UChicago-Computational-Content-Analysis / Readings-Responses-2023

1 stars 0 forks source link

7. Accounting for Context - fundamental #17

Open JunsolKim opened 2 years ago

JunsolKim commented 2 years ago

Post questions here for this week's fundamental readings: J. Evans and B. Desikan. 2022. “Deep Learning?” and “Deep Neural network models of text”, Thinking with Deep Learning, chapter 1, 9

Ashish Vaswani, Noam Shazeer, Niki Parmar, Jakob Uszkoreit, Llion Jones, Aidan N. Gomez, Lukasz Kaiser, Illia Polosukhin. 2017. “Attention Is All You Need.”

Pryzant, Reid, Dallas Card, Dan Jurafsky, Victor Veitch, Dhanya Sridhar. 2021. “Causal Effects of Linguistic Properties”.

konratp commented 2 years ago

In "Attention Is All You Need", the authors claim that "Most competitive neural sequence transduction models have an encoder-decoder structure" (p.2).

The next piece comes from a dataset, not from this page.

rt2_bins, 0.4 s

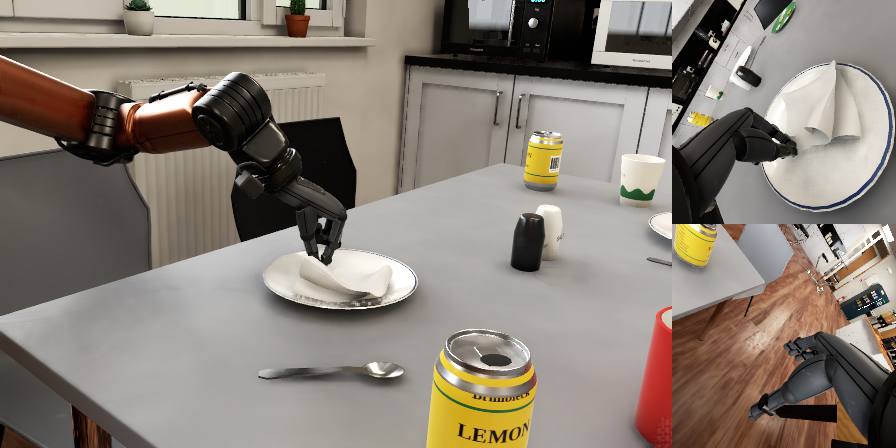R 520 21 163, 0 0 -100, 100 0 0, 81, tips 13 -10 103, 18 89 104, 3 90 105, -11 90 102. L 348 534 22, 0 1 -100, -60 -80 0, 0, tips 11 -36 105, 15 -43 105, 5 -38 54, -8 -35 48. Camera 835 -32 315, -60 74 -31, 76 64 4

It's hard for me to imagine how such a model oculd ever work without relying on such encoder-decoder structures? Are there successful examples where it was a strength of the paper not to rely on encoder-decoder structures?

pranathiiyer commented 2 years ago

I've often read that ReLU is the most widely used activation function for certain reasons. However, I'm not sure I understand completely how different activation functions differently affect the output of of a specific node. The first chapter Thinking with deep learning touches on this, but I think I'd understand better if it were broken down a little more with certain examples!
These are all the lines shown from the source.